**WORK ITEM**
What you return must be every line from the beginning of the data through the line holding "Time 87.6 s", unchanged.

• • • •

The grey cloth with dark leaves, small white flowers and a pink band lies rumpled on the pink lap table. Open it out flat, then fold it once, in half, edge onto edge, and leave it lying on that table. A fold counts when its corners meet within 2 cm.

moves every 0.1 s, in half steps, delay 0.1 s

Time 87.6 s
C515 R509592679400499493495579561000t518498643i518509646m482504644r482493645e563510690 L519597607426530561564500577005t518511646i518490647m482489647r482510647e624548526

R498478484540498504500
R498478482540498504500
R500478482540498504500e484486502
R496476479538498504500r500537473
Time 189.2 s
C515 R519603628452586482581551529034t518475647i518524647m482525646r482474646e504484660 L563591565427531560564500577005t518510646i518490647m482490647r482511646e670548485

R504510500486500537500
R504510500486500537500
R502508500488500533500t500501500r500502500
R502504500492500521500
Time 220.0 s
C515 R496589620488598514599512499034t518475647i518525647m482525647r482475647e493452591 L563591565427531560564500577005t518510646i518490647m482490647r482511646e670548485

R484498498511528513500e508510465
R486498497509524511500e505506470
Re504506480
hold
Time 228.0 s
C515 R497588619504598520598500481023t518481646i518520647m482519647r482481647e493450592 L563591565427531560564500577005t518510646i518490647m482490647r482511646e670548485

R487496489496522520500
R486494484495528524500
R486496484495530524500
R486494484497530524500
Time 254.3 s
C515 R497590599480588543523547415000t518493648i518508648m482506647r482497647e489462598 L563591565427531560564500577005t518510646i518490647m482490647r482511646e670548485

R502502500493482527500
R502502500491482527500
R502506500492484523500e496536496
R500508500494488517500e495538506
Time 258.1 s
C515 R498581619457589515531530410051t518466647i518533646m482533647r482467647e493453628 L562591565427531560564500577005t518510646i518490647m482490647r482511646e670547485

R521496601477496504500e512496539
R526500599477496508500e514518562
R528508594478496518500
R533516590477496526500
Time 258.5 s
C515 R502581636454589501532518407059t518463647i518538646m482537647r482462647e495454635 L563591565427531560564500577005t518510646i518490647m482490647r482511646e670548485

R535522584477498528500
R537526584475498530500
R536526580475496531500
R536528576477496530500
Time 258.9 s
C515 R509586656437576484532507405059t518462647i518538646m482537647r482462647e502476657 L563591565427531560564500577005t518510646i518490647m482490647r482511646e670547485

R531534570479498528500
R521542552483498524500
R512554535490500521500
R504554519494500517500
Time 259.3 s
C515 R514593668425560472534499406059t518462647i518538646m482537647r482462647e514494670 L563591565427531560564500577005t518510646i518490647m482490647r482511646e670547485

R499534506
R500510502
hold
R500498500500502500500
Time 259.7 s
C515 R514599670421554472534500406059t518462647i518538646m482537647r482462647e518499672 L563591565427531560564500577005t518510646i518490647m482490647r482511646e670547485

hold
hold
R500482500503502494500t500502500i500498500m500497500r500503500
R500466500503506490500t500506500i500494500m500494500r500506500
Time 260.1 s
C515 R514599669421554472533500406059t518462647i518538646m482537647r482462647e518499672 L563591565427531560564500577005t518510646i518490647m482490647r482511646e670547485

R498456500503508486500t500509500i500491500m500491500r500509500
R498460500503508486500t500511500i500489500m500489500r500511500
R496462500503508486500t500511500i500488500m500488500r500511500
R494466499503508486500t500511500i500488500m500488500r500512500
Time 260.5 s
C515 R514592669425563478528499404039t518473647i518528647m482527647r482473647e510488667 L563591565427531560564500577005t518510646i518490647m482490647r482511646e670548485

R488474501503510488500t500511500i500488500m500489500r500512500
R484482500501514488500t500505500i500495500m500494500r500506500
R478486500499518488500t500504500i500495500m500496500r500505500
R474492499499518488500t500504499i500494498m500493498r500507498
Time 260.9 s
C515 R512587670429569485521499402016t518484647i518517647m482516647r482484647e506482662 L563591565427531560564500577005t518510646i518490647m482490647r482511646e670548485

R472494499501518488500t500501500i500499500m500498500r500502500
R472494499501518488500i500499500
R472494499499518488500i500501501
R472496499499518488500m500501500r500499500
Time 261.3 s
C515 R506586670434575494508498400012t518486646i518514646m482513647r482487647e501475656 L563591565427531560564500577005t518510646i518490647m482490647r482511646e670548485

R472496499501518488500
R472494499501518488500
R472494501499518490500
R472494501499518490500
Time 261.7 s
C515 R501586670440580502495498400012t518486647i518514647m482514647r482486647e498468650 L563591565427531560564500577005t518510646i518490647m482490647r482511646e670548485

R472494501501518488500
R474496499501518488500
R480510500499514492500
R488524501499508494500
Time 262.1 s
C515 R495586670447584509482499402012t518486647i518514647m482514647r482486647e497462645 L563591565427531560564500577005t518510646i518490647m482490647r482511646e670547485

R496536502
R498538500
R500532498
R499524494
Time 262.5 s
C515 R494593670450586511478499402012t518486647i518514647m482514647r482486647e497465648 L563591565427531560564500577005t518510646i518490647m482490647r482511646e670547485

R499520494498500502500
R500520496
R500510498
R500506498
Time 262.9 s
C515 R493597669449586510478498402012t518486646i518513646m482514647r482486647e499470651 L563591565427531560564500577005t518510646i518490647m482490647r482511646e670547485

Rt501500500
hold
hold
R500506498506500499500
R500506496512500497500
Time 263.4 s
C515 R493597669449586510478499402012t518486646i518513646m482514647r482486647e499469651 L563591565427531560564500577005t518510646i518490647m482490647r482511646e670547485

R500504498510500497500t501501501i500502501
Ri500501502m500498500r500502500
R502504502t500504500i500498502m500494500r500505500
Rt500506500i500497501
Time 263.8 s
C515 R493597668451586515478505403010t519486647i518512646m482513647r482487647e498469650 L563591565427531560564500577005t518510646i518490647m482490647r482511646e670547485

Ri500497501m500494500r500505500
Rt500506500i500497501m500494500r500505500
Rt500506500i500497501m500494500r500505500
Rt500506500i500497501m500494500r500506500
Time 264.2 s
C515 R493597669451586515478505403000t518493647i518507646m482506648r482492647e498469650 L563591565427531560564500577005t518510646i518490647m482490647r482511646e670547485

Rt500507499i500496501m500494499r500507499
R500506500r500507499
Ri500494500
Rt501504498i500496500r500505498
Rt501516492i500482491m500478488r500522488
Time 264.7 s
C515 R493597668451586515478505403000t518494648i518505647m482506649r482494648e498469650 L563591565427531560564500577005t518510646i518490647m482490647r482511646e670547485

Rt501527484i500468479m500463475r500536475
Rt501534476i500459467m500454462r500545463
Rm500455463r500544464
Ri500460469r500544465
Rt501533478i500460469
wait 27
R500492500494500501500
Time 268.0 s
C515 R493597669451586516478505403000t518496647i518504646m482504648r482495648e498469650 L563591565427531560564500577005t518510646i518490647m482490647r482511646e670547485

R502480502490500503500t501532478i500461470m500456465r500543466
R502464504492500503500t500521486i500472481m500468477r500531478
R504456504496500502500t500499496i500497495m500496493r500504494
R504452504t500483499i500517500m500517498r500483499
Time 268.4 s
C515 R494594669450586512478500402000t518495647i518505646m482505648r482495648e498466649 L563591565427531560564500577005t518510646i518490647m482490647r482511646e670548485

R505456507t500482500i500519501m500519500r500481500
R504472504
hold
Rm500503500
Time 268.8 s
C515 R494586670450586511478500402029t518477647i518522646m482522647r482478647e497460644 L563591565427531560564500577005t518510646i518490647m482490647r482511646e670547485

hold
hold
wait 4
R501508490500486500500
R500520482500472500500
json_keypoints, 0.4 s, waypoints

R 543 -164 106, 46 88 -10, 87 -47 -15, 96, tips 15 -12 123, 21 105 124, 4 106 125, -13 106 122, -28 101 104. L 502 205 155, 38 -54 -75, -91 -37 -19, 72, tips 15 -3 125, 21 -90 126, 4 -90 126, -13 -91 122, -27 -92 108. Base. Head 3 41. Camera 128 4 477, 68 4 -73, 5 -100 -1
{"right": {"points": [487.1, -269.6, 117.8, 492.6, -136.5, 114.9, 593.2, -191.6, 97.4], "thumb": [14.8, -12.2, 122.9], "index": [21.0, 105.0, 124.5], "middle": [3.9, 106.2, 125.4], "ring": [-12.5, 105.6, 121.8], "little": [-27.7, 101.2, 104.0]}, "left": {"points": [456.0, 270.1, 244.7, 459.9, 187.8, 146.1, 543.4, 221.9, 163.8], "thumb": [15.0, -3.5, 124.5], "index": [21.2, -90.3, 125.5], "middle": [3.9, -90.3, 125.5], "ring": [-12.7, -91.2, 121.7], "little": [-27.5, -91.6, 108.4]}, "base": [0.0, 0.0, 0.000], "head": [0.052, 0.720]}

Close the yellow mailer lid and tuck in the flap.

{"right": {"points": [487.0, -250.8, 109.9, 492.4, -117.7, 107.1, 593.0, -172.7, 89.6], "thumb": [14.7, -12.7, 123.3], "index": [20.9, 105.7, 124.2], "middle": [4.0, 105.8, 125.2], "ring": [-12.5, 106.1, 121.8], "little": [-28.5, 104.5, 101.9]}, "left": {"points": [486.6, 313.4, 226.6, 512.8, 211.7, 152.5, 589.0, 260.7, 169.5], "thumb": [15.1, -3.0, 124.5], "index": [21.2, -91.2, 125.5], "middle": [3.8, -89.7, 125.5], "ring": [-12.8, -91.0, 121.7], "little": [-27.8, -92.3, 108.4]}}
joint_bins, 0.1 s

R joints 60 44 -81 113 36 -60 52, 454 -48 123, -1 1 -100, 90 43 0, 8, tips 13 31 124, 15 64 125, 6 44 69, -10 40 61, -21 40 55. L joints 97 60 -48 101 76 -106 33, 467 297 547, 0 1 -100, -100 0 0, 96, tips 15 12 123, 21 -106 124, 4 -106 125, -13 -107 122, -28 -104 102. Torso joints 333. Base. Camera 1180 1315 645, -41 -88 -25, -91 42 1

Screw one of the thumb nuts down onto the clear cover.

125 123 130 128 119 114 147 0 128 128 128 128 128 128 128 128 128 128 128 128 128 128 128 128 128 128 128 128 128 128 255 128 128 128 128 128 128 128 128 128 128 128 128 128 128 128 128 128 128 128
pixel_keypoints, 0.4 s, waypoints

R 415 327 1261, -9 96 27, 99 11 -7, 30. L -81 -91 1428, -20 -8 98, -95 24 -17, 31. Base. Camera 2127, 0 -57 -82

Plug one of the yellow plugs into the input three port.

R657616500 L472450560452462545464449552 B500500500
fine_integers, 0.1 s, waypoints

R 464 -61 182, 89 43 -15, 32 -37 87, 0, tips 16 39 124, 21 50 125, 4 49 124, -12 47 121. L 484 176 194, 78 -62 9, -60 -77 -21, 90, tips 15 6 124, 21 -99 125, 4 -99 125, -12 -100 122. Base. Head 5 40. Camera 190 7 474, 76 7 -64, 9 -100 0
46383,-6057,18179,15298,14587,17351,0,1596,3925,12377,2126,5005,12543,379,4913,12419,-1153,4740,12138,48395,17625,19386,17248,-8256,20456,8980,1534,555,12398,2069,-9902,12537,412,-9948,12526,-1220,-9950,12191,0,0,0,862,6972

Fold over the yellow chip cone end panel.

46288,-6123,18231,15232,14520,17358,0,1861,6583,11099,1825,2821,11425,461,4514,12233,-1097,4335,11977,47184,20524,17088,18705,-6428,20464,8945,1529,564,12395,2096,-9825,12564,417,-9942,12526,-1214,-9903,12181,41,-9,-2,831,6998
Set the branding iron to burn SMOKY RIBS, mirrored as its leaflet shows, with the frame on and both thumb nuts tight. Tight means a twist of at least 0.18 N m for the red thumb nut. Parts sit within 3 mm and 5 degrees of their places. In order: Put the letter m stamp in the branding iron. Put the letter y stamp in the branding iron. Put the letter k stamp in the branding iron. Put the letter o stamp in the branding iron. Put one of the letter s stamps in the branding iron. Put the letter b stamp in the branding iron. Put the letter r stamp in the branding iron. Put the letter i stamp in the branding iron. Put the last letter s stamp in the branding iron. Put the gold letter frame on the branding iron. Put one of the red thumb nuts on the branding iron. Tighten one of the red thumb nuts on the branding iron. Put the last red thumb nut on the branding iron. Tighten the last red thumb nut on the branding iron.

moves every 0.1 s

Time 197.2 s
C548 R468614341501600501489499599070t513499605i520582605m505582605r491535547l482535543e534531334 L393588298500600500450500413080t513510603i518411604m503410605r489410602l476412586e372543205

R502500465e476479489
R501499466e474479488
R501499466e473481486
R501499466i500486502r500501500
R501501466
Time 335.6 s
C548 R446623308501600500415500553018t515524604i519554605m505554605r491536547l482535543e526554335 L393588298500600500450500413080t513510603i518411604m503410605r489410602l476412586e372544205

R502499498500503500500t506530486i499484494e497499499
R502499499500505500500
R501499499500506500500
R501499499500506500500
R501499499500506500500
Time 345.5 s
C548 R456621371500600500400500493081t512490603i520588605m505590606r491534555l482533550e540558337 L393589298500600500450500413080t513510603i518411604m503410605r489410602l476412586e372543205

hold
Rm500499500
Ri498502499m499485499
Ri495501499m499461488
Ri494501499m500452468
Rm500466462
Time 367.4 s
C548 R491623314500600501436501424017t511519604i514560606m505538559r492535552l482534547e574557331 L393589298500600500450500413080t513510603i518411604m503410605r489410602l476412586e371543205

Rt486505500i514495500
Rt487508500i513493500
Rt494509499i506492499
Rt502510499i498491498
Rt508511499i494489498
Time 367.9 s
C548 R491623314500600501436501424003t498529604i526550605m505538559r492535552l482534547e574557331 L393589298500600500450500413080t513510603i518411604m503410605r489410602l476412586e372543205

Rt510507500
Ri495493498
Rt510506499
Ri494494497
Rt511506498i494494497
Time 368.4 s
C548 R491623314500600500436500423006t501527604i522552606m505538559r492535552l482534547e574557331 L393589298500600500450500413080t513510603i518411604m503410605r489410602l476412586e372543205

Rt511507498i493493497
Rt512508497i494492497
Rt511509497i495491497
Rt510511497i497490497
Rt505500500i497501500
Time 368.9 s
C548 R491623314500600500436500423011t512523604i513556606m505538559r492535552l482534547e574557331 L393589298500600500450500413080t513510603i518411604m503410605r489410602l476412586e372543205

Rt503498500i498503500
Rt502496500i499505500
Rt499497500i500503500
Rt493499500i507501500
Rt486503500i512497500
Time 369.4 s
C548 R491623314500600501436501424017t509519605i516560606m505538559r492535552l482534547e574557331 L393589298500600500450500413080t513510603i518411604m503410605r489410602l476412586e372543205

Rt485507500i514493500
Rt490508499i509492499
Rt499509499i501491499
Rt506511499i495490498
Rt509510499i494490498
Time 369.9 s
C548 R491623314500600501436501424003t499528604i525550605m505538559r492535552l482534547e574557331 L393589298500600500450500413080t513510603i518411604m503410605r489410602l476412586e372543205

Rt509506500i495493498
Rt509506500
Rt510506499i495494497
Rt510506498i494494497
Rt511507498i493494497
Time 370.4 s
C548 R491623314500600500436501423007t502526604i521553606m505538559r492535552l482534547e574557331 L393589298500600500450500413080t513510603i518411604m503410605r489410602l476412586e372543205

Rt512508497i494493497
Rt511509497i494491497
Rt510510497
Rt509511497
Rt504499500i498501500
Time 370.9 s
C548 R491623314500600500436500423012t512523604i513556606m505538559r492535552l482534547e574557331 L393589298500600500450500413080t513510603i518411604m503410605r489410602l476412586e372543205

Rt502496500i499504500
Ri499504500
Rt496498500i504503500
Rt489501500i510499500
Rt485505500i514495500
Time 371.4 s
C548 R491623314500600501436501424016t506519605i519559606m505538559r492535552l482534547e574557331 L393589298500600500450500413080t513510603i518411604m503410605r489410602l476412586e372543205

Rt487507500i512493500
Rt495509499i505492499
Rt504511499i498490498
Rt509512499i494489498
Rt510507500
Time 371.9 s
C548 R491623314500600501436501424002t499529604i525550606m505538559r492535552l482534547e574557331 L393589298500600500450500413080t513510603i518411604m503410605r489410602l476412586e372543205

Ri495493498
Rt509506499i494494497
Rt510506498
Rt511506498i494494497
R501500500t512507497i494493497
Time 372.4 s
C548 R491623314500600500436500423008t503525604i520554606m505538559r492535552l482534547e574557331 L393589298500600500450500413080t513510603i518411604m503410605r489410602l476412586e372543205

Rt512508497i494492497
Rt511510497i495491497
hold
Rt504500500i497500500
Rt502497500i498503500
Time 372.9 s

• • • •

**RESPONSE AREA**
The grey cloth with dark leaves, small white flowers and a pink band lies rumpled on the pink lap table. Open it out flat, then fold it once, in half, edge onto edge, and leave it lying on that table. A fold counts when its corners meet within 2 cm.

moves every 0.1 s, in half steps, delay 0.1 s

Time 87.6 s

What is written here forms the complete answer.